もともとマンションは木造より頑丈な鉄骨鉄筋コンクリート造(SRC造)や、鉄筋コンクリート造(RC造)が採用されていることもあり、ほとんどのマンションは耐震基準と同等の耐震等級1で建設されています

耐震等級2以上の物件は非常に少ないので、耐震等級のみで物件の耐震性能を比較することはできないのです。そのため、マンションを購入する際は、耐震等級とは別の視点から耐震性能をチェックする必要があります。

以下ではマンションの耐震性能を調べるときに見るべきポイントを3つご紹介します。

柱だけで支えている箇所が多いかどうか

新耐震基準に則って建てられたマンションは、それ以前の耐震基準(旧耐震基準)で建てられた建物よりも、地震による損傷を軽減できる構造になっています。

実際、阪神・淡路大震災にて、柱などが崩壊して修復不可になったRC造物件の7割以上は1981年以前に建築されたもので、新耐震基準が採用された1981年以降の建物が占める割合はわずか5%程度に留まっています

新耐震基準を採用して建てられた物件でも、柱だけで支えている箇所が多いマンションは大きな損害を受ける可能性があります。構造上、地震に弱い部分がないかどうか事前にチェックすることが大切です

建物の形状をチェック

近年は土地の形やデザイン性などから、L字型やT字型、コの字型など、いろいろな形状のマンションが建設されています。

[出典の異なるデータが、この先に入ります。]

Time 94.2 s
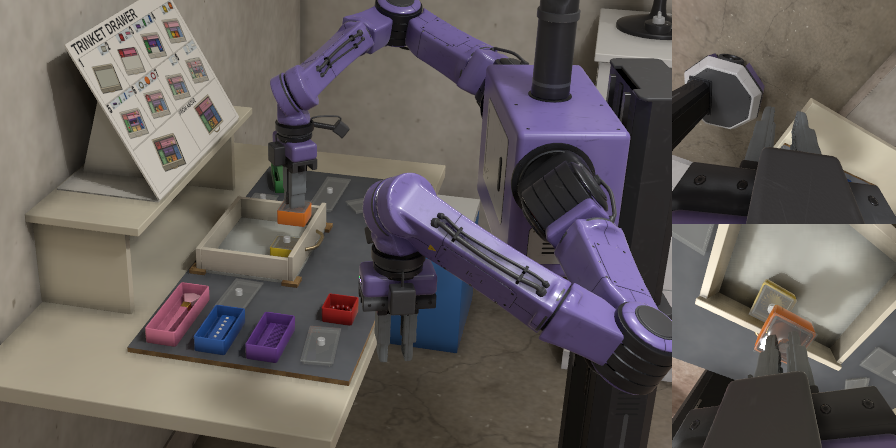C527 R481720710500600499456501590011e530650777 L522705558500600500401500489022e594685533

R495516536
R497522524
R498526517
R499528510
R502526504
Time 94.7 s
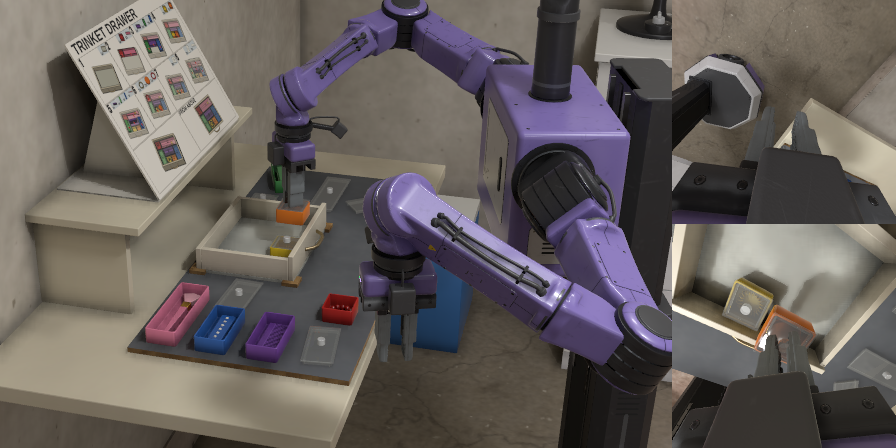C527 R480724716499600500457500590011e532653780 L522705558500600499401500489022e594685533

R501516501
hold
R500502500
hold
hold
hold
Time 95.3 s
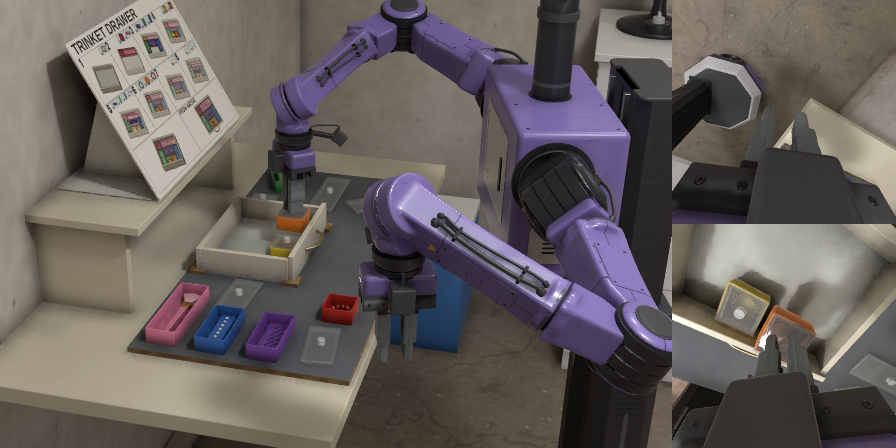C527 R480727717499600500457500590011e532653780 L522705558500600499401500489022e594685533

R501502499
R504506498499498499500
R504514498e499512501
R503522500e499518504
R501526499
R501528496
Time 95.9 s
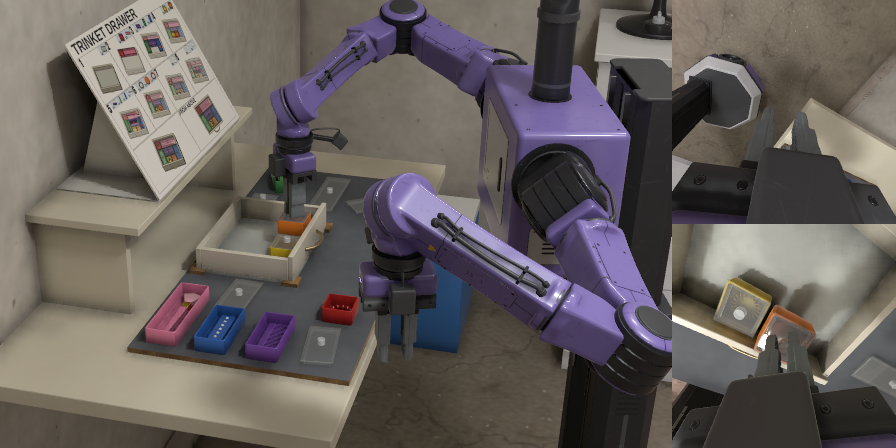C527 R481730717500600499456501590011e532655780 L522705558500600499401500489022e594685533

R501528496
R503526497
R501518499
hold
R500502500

ただ、こうしたマンションは重心が複数箇所に点在しているため、地震が発生したときに各々の棟がバラバラに揺れてしまいます。

とくに接続部へ強い負荷がかかると、耐震金物が破損して建物に大きなダメージが及ぶ可能性があります

耐震性を重視するのなら、重心が一箇所しかなく、建物に対して均等に揺れが伝わる長方形や正方形のマンションを選ぶとよいでしょう

基礎の強度をチェック

マンションの基礎は、地面の深部まで杭を打つ「杭基礎」と、杭を打たずに地面で建物を支える「直接基礎」の2種類があります。

多くのマンションは、軟弱な地盤で採用される杭基礎で造られていますが、地盤そのものの強度が高い場合は直接基礎でも耐震性に問題はありません。

ただ、付近に海のあるエリアや、埋め立て地など、地盤が弱い場所に直接基礎でマンションを建てると、建物が沈下してしまうおそれがあります。マンションを購入する際は、地盤の特性に適した基礎が採用されているかどうかもチェックしておきましょう。

物件を購入するときは耐震性能・耐震等級を確認しよう

過去に大規模な地震が何度も発生している日本では、地震に対する備えは必要不可欠です。

1981年以降に建てられた建物は、建築基準法に基づいた新耐震基準に則って建築されています。人命だけでなく建物の損傷を最小限に抑えたいのなら、耐震等級もあわせてチェックすることが大切です。

ただ、マンションに関しては耐震等級1の物件がほとんどです。基礎の強度や物件の形状などから、耐震性能を確認することをおすすめします。